Shakespeare and Pushkin
Boris Godunov is Pushkin’s most sustained engagement with Shakespeare. He borrows the structure of the English history plays, the alternation of court and common life, the interweaving of public and private. He borrows also the psychological depth, the refusal to reduce historical actors to moral exemplars. But Pushkin is not imitating Shakespeare; he is absorbing and transforming him. The result is a play that is Shakespearean in its ambition and utterly Russian in its sensibility.

The Censorship
Nicholas I personally censored the play. He objected to the portrayal of a tsar as guilt-ridden and isolated, to the depiction of popular will, to the implication that power could be illegitimate. Pushkin revised, deferred, and eventually published the play with the understanding that it would not be performed. It reached the stage only after his death, in a version heavily cut. The complete text was not performed until 2007.

Why Read the Play Boris Godunov Today?
Because it is the beginning. Russian literature of the nineteenth century—Gogol, Turgenev, Dostoevsky, Tolstoy, Chekhov—all flows from Pushkin. And Boris Godunov is Pushkin at his most ambitious. It is also, simply, a powerful drama about power, guilt, and history. Its questions are our questions: What legitimates authority? Can a crime be outlived? What do the people owe the ruler, and what does the ruler owe the people? The play does not answer these questions. It only stages them, brilliantly, and then falls silent.

FAQ

Is this the same as the Mussorgsky opera?
Yes and no. Modest Mussorgsky’s opera Boris Godunov (1874) is based on Pushkin’s play, but the libretto adapts and reorders Pushkin’s scenes significantly. Mussorgsky adds the crowd scenes, expands the role of the people, and composes the great coronation scene. The opera is a masterpiece in its own right, but it is not a faithful setting of the play.

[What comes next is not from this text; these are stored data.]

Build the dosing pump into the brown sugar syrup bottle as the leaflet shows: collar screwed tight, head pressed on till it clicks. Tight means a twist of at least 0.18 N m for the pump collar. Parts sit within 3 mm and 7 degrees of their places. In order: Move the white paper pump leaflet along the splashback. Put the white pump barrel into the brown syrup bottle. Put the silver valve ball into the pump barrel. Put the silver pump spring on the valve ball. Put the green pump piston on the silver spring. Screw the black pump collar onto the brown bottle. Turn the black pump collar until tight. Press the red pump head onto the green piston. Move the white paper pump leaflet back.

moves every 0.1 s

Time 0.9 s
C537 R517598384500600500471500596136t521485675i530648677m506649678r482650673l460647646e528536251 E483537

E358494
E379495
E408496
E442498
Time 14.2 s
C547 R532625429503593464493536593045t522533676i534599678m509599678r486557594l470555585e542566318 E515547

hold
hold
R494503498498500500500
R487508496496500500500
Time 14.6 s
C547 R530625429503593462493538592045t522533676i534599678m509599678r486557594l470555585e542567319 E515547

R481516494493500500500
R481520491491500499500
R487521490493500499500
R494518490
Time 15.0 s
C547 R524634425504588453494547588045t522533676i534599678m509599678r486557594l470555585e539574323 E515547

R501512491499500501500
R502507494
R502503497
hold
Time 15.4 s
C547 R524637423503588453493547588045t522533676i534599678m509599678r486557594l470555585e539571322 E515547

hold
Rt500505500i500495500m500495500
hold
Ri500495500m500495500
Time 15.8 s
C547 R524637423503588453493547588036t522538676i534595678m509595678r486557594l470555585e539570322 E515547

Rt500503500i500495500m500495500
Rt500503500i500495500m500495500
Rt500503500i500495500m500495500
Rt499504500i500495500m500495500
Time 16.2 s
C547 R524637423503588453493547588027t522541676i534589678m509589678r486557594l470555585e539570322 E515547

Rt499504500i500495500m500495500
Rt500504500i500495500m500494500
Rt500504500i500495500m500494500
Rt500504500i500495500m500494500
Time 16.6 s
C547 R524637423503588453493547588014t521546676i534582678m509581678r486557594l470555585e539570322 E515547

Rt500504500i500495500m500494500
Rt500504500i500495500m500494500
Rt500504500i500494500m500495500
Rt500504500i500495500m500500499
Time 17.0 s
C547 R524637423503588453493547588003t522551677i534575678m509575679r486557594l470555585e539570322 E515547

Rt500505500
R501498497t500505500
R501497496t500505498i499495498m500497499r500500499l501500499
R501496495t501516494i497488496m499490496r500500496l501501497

Do I need to know Russian history to understand it?
A basic outline helps. The Time of Troubles (1598-1613) was a period of dynastic crisis, foreign invasion, and social collapse. Boris Godunov was a historical figure, as was the False Dmitry. Pushkin follows the historical record fairly closely, but he also compresses and dramatizes. A brief introduction will suffice.

Is this play in verse?
Mostly. Pushkin wrote the play in blank verse, but he also uses prose for comic scenes and colloquial dialogue. The translation we offer preserves these distinctions.

Is it difficult to read?
The play is shorter than it appears; the many scene breaks create an impression of length, but the actual text is approximately 100 pages. Pushkin’s verse is clear and direct, even in translation.

Can I read it on my phone?
Yes. The scene structure—short, concentrated episodes—makes it ideal for mobile reading. Each scene is a complete dramatic unit. Read one, pause, consider. The bells will ring again when you return.